Besteed niet meer dan 50 minuten aan deze oefeningen. Zijn de 50 minuten om en heb je niet alles kunnen invullen? Geen probleem! Stuur een foto van de oefeningen die je wel hebt gemaakt en vul de overige oefeningen aan met de verbetersleutel. Veel Succes!
Stap 1: Theorie opfrissen
MAG-opdracht: Vorige week heb je onderstaande filmpjes bekijken. Wil je de info graag nog eens opfrissen? Bekijk de filmpjes opnieuw.
Stap 2: inoefenen
Maak nu oefening 34 op p. 18 in het werkboek.
Ga op zoek naar vier voorbeelden van voornamen, familienamen, straten, steden, provincies en landen. Deze zaken schrijf je steeds met een hoofdletter! Als je daarmee klaar bent, dan zoek je zoveel mogelijk feestdagen. Jullie kunnen de schrijfwijze van sommige feestdagen zoeken op het internet (www.woordenlijst.org).
Stap 3: inoefenen
Maak vervolgens oefening 35 op p. 18 in het werkboek.
Schrijf de zinnen over en gebruik hoofdletters en leestekens.
Stap 4: katten- en berenafspraak
Neem het loepje op p. 38. Bekijk de katten- en berenafspraak grondig.

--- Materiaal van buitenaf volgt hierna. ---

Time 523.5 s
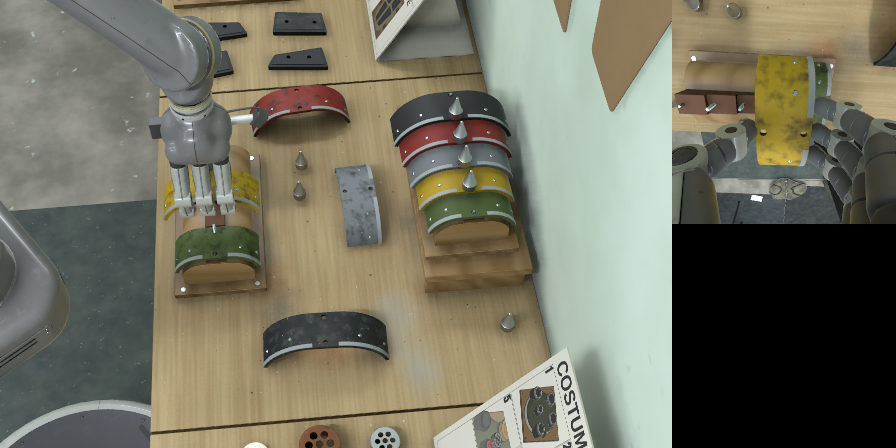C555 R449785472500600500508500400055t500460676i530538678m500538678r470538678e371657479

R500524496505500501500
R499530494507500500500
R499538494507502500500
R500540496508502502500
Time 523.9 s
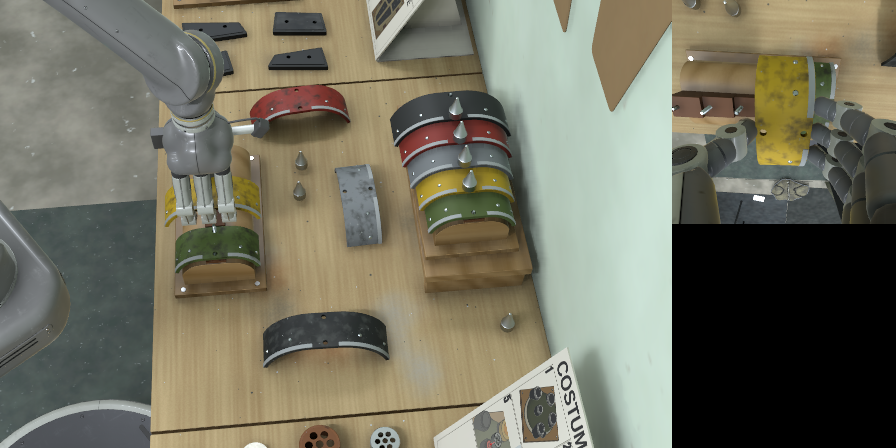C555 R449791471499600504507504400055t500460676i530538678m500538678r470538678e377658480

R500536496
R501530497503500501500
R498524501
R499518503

Dit zijn de twee afspraken:
–– Hoor ik één medeklinker na een korte klinker, dan schrijf ik die medeklinker dubbel. Dit is de kattenafspraak.
–– Hoor ik één medeklinker na een lange klinker, dan schrijf ik die klinker enkel. Dit is de berenafspraak.
Er zijn ook enkele uitzonderingen op deze afspraken, denk maar aan de woorden alarm, apart, familie, fazant, kalender, kanaal, kapot, paniek, papier, ravijn, salon, talent …
Stap 5: inoefenen
Maak vervolgens oefening 36 op p. 19 in het werkboek.
Ga op zoek naar zoveel mogelijk woorden. Schrijf ze op en schrijf daarna het meervoud. Denk aan de katten- of berenstukjes!
Stap 6: verbeteren
Verbeteren maar! Klik op de afbeelding om de correctiesleutel te zien. De lessen van vandaag hoef je niet door te sturen.